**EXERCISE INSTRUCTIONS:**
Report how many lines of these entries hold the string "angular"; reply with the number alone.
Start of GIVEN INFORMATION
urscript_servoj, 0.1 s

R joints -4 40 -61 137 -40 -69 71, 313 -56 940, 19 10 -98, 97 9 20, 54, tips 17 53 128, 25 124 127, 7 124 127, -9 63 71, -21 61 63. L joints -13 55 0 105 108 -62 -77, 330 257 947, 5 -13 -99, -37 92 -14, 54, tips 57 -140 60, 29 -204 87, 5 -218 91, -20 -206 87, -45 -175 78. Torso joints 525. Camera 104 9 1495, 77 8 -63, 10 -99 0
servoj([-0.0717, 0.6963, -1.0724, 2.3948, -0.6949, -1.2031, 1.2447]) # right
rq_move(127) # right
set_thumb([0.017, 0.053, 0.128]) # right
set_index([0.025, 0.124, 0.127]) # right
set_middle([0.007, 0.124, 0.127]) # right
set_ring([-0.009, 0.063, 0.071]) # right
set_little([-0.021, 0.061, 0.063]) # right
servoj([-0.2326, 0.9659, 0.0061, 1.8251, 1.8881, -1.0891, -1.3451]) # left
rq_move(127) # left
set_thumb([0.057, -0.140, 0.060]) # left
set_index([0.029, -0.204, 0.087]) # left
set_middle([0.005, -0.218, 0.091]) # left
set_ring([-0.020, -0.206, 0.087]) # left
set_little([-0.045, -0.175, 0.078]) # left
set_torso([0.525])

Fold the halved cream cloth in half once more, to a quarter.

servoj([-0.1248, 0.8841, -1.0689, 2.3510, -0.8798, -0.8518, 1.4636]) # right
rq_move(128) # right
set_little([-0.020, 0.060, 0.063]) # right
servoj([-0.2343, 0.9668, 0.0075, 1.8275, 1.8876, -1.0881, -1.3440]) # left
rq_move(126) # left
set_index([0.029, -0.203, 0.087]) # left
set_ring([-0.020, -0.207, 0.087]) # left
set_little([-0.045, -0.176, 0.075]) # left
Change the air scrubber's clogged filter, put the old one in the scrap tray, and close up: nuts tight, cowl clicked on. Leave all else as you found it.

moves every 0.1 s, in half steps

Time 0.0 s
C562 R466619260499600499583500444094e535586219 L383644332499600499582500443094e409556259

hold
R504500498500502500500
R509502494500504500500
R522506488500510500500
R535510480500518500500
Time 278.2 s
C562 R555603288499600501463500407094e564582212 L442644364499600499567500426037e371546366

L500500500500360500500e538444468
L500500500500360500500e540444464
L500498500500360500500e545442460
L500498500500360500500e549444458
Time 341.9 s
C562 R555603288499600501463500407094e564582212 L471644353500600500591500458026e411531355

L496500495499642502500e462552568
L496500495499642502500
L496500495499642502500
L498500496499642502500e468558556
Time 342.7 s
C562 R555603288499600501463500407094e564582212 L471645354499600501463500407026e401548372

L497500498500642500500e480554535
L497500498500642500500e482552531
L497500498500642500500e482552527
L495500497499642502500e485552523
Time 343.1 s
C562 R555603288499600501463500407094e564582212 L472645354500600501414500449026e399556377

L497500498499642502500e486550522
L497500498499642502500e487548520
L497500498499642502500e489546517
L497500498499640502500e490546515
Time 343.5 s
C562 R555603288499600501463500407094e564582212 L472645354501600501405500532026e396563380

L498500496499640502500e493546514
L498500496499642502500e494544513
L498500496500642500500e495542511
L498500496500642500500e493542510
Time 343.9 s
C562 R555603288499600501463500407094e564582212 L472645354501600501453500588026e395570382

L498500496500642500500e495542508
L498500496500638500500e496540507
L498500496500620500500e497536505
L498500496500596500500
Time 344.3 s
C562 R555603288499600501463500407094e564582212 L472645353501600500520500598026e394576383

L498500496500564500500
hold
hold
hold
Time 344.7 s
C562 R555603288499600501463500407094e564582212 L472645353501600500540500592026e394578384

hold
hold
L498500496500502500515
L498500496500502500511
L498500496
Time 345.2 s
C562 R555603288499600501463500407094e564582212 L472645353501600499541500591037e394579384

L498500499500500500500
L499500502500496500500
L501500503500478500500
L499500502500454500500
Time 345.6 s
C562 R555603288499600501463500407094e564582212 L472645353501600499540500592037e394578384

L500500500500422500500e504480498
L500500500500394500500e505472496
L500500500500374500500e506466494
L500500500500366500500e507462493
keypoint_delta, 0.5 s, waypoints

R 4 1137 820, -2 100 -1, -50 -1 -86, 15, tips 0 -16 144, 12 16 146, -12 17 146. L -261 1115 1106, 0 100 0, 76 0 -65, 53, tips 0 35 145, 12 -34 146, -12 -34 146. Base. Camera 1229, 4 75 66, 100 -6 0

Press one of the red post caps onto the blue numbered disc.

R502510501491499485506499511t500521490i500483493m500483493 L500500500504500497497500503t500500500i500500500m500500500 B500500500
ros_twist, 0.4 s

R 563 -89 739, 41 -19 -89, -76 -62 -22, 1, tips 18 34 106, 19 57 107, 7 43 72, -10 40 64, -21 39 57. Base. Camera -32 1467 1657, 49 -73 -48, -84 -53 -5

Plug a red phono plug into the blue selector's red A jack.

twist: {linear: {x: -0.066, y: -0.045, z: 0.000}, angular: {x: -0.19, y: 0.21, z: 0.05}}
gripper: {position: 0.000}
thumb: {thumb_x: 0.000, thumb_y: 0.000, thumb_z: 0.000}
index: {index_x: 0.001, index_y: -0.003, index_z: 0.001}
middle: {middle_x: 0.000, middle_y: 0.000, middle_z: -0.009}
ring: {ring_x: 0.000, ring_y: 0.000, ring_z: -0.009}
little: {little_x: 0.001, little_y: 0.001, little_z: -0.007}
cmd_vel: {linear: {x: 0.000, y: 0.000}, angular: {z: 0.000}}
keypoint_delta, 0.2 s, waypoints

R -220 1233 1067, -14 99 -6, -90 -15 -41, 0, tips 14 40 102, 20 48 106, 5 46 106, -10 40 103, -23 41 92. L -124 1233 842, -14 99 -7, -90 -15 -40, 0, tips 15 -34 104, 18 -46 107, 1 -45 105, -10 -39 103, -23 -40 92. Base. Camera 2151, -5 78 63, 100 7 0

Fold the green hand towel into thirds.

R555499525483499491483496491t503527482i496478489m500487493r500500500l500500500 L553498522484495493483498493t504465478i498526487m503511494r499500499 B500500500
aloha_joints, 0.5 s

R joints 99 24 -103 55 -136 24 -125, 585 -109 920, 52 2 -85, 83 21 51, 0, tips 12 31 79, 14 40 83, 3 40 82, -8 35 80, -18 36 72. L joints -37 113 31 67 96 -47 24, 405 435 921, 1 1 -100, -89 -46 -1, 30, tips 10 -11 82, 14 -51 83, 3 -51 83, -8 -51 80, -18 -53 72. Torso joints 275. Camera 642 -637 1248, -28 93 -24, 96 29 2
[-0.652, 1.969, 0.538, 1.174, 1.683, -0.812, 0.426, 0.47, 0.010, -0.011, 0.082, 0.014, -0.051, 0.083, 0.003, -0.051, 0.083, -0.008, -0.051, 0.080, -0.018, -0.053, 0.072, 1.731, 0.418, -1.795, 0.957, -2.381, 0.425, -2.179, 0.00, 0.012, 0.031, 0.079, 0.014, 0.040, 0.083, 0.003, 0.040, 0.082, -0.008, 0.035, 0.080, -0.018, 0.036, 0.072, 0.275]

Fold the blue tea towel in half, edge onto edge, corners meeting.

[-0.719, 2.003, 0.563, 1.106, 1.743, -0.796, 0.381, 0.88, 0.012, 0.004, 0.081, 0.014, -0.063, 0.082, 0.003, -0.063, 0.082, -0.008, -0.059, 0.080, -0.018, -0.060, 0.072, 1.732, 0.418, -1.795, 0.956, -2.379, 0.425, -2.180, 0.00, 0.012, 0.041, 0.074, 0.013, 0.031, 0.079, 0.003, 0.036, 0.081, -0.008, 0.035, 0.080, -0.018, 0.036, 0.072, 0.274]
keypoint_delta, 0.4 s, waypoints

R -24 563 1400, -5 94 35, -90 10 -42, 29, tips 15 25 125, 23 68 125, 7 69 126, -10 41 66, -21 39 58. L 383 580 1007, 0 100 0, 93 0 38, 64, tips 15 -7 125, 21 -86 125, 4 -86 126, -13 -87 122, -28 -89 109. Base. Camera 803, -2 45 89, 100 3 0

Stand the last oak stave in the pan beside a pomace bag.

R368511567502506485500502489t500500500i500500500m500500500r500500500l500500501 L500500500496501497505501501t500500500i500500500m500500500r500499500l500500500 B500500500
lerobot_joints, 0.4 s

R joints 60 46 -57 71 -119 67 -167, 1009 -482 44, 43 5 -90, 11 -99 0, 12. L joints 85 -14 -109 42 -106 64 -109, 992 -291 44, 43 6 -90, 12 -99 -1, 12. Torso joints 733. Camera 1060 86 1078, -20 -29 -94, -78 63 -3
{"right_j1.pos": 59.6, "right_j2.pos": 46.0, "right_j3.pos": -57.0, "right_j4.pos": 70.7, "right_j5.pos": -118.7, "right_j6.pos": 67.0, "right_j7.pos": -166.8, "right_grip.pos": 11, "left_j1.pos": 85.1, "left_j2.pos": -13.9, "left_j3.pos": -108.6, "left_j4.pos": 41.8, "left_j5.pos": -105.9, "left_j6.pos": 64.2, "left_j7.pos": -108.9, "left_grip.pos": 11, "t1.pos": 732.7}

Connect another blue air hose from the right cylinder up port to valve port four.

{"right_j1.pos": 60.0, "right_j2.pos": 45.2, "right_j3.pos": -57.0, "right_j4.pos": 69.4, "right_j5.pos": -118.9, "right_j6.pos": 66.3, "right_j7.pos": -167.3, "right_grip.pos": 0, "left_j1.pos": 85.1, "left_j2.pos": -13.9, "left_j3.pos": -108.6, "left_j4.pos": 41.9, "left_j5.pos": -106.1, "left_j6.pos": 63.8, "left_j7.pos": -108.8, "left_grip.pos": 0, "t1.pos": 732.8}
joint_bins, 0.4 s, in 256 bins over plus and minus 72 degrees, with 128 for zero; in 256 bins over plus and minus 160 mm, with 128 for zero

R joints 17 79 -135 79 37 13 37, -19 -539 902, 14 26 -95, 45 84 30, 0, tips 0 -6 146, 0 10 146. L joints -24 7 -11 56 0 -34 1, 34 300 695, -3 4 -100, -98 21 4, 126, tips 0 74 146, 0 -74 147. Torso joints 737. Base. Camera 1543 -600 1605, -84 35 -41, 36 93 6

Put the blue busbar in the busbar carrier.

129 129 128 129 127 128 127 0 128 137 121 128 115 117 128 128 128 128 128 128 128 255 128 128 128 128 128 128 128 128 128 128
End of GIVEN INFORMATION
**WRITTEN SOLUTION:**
2